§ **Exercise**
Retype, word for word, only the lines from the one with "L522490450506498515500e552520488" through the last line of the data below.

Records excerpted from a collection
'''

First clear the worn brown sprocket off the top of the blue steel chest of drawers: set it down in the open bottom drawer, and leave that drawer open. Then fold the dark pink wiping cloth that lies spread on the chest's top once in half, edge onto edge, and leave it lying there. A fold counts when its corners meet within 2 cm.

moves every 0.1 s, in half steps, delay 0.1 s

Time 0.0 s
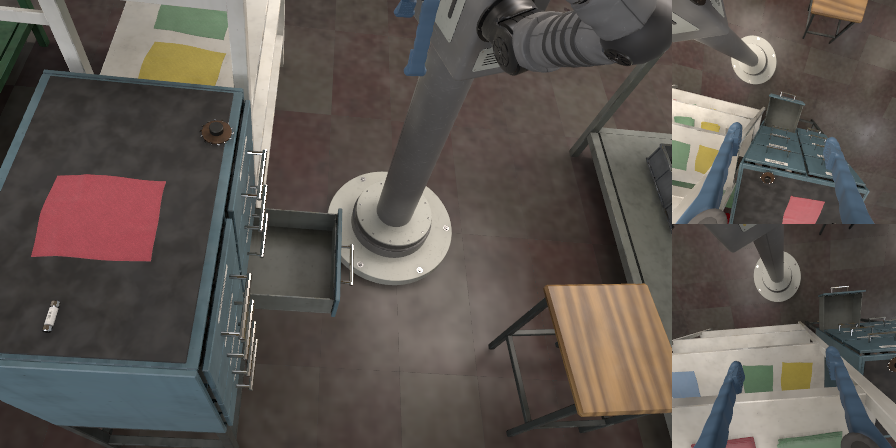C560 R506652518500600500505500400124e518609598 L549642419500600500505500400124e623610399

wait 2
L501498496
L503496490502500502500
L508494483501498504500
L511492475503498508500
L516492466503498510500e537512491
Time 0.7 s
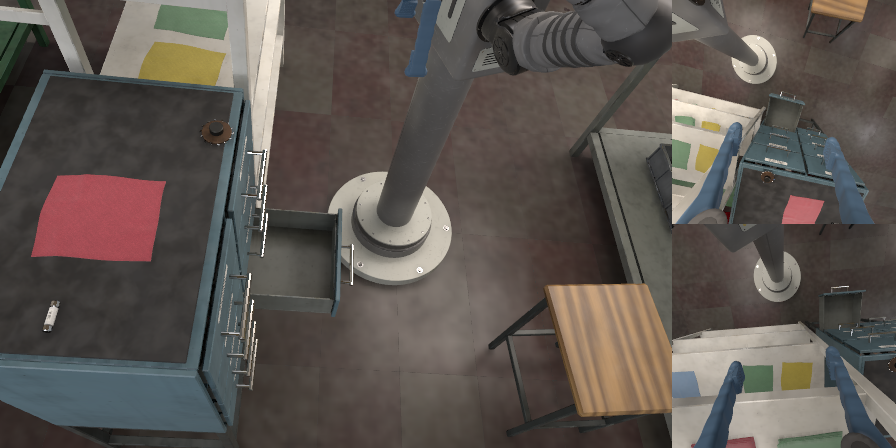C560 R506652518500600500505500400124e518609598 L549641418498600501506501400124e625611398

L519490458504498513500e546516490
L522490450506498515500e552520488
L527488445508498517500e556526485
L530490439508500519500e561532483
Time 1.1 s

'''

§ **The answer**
L522490450506498515500e552520488
L527488445508498517500e556526485
L530490439508500519500e561532483
Time 1.1 s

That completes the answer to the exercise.